Bibulus sighed. “Sometimes, Cato, you're more a liability than an asset!”

The note asking Catulus for an audience was under Cato's seal, and written by Cato. Catulus summoned his brother-in-law Hortensius (Catulus was married to Hortensius's sister, Hortensia, and Hortensius was married to Catulus's sister, Lutatia) feeling a small glow of pleasure; that Cato should seek his help was balm to his wounded pride.

“I agree that Catilina cannot be allowed the consulship,” he said stiffly. “His deal with Marcus Crassus is now public property because the man can't resist an opportunity to boast, and at this stage he's convinced he can't lose. I've been thinking a lot about the problem, and I've come to the conclusion that we ought to use Catilina's boasting of his alliance with Marcus Crassus. There are many knights who esteem Crassus, but only because there are limitations to his power. I predict that droves of knights won't want to see Crassus's influence increased by an influx of clients from across the Padus, as well as from all that Egyptian money. If they thought Crassus would share Egypt with them, it would be different, but luckily everyone knows Crassus won't share. Though technically Egypt would belong to Rome, in actual fact it would become the private kingdom of Marcus Licinius Crassus to rape to his heart's content.”

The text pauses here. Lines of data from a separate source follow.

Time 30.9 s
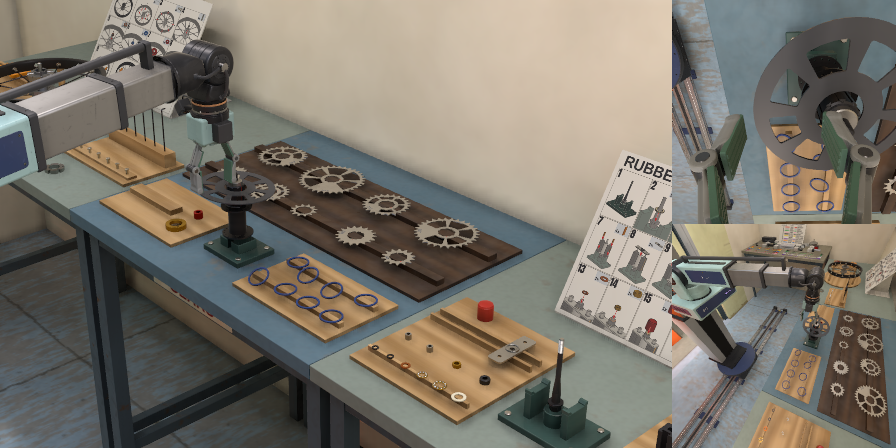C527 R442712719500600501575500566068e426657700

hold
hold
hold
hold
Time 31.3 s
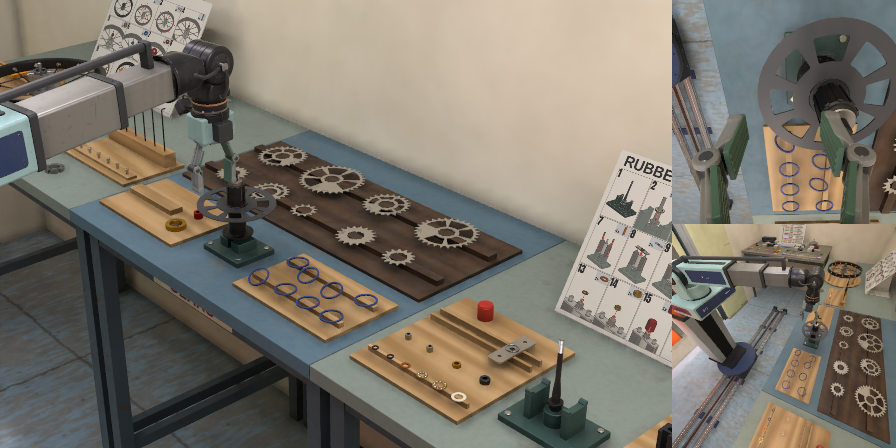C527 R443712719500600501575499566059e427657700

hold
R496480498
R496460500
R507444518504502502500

“The trouble is,” said Quintus Hortensius, “that the rest of the field is horribly unappealing. Silanus, yes—if he were a well man, which he's so obviously not. Besides which, he declined to take a province after his term as praetor on the grounds of ill health, and that won't impress the voters. Some of the candidates—Minucius Thermus, for example—are hopeless.”

“There's Antonius Hybrida,” said Ahenobarbus.

Bibulus's lip curled. “If we take Hybrida—a bad man, but so monumentally inert that he won't do the State any harm—we also have to take that self-opinionated pimple Cicero.”

A gloomy silence fell, broken by Catulus.

“Then the real decision is, which one of two unpalatable men is the preferable alternative?” he said slowly. “Do the boni want Catilina with Crassus triumphantly pulling his strings, or do we want a low-class braggart like Cicero lording it over us?”

“Cicero,” said Hortensius.

“Cicero,” said Bibulus.

“Cicero,” said Ahenobarbus.

And, very reluctantly from Cato, “Cicero.”

“Very well,” said Catulus, “Cicero it is. Ye Gods, I'll find it hard to hang on to my gorge in the House next year! A jumped-up New Man as one of Rome's consuls. Tchah!”

“Then I suggest,” said Hortensius, pulling a face, “that we all eat very sparingly before meetings of the Senate next year.”